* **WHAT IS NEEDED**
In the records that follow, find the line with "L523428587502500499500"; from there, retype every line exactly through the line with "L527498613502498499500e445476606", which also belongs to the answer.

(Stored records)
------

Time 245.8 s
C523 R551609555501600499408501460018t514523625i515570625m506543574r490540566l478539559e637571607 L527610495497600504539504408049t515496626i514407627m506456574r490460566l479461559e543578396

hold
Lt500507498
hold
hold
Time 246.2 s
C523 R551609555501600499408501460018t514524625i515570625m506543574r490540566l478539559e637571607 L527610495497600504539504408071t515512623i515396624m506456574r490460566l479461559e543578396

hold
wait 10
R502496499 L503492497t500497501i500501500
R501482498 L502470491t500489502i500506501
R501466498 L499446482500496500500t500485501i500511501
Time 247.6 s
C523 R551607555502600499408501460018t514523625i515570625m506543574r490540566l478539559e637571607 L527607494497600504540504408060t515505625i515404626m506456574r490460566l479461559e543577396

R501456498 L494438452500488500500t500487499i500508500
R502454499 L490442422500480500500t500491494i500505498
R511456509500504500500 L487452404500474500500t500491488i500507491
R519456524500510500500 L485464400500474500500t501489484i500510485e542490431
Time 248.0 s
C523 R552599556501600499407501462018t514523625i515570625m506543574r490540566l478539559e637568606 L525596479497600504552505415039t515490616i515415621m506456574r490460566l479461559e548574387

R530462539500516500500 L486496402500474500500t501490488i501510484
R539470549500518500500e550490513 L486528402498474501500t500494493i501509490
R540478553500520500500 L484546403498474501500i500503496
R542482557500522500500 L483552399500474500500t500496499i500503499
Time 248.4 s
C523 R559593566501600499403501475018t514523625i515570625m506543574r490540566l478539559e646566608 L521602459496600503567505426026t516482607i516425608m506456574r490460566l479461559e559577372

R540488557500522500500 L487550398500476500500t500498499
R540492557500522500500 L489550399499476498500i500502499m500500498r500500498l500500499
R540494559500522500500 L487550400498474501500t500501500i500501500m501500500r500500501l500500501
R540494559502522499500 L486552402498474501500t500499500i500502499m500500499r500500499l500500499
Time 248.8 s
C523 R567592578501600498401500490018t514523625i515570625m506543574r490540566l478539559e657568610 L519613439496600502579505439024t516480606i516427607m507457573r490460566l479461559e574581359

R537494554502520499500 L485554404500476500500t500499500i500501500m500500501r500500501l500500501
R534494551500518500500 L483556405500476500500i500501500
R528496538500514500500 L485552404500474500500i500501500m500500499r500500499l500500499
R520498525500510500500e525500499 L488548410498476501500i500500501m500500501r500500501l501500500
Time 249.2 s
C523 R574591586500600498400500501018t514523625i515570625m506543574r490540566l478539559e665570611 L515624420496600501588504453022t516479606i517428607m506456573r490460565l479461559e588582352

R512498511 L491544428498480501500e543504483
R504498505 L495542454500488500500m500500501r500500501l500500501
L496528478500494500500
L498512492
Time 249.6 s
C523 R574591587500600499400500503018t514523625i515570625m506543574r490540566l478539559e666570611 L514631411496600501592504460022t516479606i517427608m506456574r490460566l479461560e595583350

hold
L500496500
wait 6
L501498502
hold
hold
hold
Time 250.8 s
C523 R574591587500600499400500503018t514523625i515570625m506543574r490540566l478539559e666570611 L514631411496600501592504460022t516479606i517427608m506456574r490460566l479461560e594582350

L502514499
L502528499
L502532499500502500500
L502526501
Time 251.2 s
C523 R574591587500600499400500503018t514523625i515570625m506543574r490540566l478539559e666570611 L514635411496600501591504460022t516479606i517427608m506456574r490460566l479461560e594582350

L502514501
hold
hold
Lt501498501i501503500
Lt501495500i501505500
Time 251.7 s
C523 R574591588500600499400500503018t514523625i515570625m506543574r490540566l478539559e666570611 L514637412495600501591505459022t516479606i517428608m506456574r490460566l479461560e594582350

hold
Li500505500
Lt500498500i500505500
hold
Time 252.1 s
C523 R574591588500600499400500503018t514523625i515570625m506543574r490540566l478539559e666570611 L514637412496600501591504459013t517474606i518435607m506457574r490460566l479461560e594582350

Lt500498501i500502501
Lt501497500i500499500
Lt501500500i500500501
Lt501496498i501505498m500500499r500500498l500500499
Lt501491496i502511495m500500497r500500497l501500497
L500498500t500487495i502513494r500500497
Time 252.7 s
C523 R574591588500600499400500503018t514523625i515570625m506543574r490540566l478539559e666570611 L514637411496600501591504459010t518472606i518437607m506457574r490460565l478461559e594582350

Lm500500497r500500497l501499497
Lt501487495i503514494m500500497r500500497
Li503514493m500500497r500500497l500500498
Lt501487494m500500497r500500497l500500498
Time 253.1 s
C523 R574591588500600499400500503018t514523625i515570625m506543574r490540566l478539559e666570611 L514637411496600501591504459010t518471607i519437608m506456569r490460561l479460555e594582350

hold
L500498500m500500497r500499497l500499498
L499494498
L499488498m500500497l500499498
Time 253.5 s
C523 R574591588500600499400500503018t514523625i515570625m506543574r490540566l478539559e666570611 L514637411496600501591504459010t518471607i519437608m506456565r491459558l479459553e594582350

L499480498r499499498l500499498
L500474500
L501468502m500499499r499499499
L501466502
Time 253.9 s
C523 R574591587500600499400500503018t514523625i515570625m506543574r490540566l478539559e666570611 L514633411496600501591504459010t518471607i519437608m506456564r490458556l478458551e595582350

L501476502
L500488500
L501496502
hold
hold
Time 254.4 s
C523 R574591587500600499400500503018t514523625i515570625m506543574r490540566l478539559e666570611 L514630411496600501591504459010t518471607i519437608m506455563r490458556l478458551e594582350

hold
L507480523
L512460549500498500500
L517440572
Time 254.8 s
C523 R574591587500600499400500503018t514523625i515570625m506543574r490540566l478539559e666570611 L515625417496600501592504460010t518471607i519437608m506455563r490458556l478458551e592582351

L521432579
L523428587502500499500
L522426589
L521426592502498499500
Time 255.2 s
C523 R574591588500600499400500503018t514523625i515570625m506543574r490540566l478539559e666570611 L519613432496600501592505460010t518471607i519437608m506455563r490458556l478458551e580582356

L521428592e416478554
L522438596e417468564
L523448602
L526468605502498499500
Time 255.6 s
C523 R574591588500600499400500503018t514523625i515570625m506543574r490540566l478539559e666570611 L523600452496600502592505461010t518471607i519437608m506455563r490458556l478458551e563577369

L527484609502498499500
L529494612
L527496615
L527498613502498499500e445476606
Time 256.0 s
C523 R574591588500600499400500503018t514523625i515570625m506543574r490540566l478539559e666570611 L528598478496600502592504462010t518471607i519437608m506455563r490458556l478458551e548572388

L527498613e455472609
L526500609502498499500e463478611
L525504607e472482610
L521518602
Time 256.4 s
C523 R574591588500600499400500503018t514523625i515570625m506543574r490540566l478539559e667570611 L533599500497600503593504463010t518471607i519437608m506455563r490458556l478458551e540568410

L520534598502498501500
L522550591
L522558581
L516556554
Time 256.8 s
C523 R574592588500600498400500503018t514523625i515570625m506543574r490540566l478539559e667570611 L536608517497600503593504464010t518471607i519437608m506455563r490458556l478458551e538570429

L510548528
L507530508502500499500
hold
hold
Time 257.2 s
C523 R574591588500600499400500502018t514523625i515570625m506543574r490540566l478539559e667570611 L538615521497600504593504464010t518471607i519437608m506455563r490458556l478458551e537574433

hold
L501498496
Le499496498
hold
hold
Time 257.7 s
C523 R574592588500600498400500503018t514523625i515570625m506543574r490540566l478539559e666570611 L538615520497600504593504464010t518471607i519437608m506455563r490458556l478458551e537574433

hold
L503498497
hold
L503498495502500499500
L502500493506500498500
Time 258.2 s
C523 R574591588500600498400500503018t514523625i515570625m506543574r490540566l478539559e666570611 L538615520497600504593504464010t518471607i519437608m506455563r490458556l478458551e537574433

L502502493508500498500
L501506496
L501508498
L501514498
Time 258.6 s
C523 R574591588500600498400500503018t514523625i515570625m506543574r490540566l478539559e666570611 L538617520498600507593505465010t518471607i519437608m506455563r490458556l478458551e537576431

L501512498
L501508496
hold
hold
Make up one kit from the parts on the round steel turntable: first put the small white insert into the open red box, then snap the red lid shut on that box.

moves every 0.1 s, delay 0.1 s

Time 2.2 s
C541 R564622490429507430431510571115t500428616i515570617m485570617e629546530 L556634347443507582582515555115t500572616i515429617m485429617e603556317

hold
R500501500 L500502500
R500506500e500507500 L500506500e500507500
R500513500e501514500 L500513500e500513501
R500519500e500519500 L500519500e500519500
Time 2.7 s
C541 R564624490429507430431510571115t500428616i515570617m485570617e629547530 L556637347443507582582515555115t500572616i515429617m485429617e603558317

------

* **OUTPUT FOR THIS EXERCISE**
L523428587502500499500
L522426589
L521426592502498499500
Time 255.2 s
C523 R574591588500600499400500503018t514523625i515570625m506543574r490540566l478539559e666570611 L519613432496600501592505460010t518471607i519437608m506455563r490458556l478458551e580582356

L521428592e416478554
L522438596e417468564
L523448602
L526468605502498499500
Time 255.6 s
C523 R574591588500600499400500503018t514523625i515570625m506543574r490540566l478539559e666570611 L523600452496600502592505461010t518471607i519437608m506455563r490458556l478458551e563577369

L527484609502498499500
L529494612
L527496615
L527498613502498499500e445476606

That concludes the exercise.